Eastern Green Link 4 soll Strom, der in Fife erzeugt wird, nach Norfolk transportieren und dabei die sogenannten Constraint-Kosten senken – Gebühren, die entstehen, wenn Netzengpässe günstigere Stromlieferungen daran hindern, dorthin zu gelangen, wo sie benötigt werden. Ein Kredit in Höhe von 600 Millionen Pfund aus dem National Wealth Fund an ScottishPower, dem Eigentümer von SP Energy Networks, wurde letzte Woche gewährt, um das 2-Gigawatt-Projekt voranzutreiben. Der Fonds schätzt, dass die Seekabelverbindung genug Strom für 1,5 Millionen Haushalte liefern könnte.

James Goode, der EGL4 leitet, bezeichnete die Vergaben als Beweis für „Größe und Dynamik“, da das Projekt nun in die Umsetzungsphase übergeht. Weitere britische Aufträge seien laut stellvertretendem Projektleiter Iain Adams in Vorbereitung. Darren Davidson von Siemens Energy ergänzte, dass das Projekt qualifizierte Arbeitsplätze im Vereinigten Königreich unterstützen werde. National Grid

Die Lieferantenliste von National Grid sorgt für Aufmerksamkeit. Siemens Energy übernimmt laut Unternehmen die Konverterstationen sowohl in Schottland als auch in England. Prysmian, das seinen Vertrag bereits früher erhalten hat, ist für die See- und Erdkabel verantwortlich. David Worthington, ein Manager bei Prysmian, sagte, das Unternehmen werde seine Marineeinrichtung in Middlesbrough sowie ein Netzwerk von über 100 britischen Zulieferern nutzen.

National Grid bemüht sich sowohl um Ausrüstung als auch um Kapital im Vorfeld der bevorstehenden regulatorischen Neuausrichtung, aber das Unternehmen ist bei weitem nicht das einzige. ScottishPower-Chef Keith Anderson sagte letzte Woche gegenüber Reportern, dass Projekte wie EGL4 darauf ausgerichtet seien, „Energiesicherheit zu gewährleisten“, während SSE bereits im Dezember über seinen Geschäftsbereich SSEN Transmission Investitionen von mindestens 22 Milliarden Pfund für Netzmodernisierungen ab April 2026 zugesagt hat.
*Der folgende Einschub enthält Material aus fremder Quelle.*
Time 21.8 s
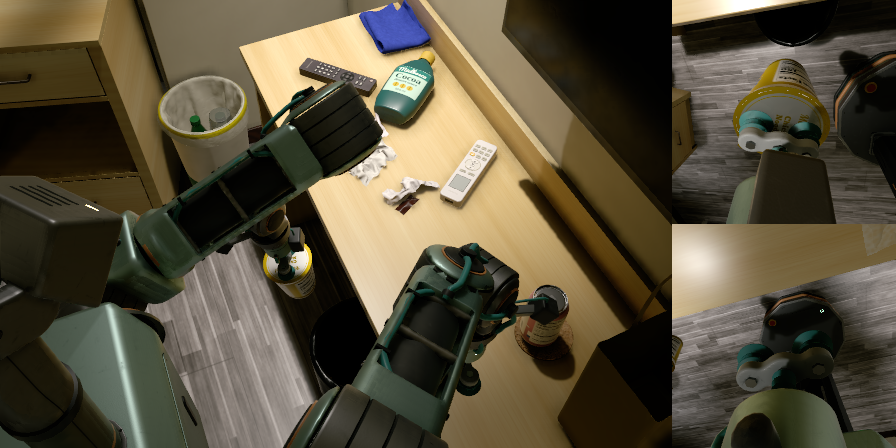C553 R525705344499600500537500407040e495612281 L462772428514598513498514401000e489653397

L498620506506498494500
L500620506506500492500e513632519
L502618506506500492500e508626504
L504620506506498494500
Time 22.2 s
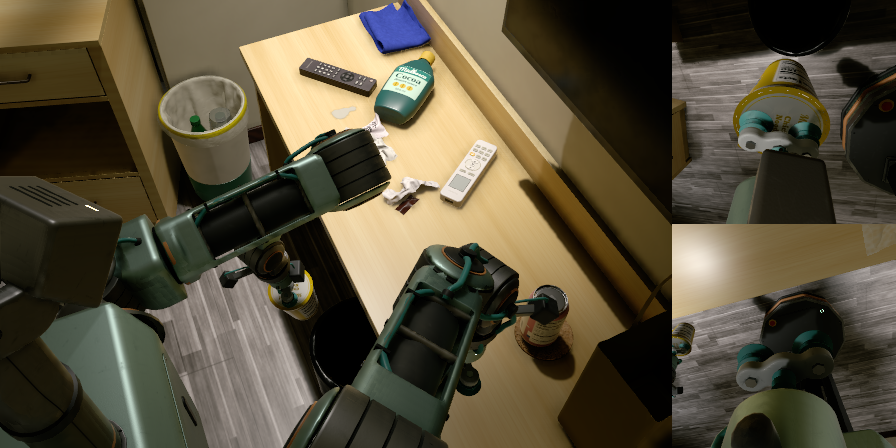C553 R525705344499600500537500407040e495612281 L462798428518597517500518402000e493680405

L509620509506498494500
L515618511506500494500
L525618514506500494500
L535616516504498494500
National Wealth Fund

Das schleppende Tempo beim Infrastrukturausbau bleibt ein Hemmschuh. National Grid wies in einer Einreichung im März darauf hin, dass Faktoren wie Regulierung, Kundennachfrage, Finanzierung und die Umsetzung durch Dritte die Ergebnisse für EGL4 weiterhin beeinflussen könnten. Das Hauptbauzeitfenster des Projekts ist erst für 2028 vorgesehen, die Fertigstellung wird für 2033 angestrebt, und es bedarf noch der Genehmigung der Planung.
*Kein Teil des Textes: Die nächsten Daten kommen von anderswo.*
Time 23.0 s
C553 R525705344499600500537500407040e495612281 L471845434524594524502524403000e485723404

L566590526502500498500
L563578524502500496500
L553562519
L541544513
Ein weiterer Streitpunkt: Wer zahlt die Rechnung? Ofgem prognostizierte im Dezember, dass eine Überholung des Netzes im Wert von 28 Milliarden Pfund über fünf Jahre die Kosten für einen durchschnittlichen Haushalt bis 2031 um etwa 108 Pfund erhöhen könnte. Die Regulierungsbehörde argumentierte jedoch, dass breitere Effizienzgewinne den Nettoanstieg auf unter 3 Pfund pro Monat begrenzen könnten.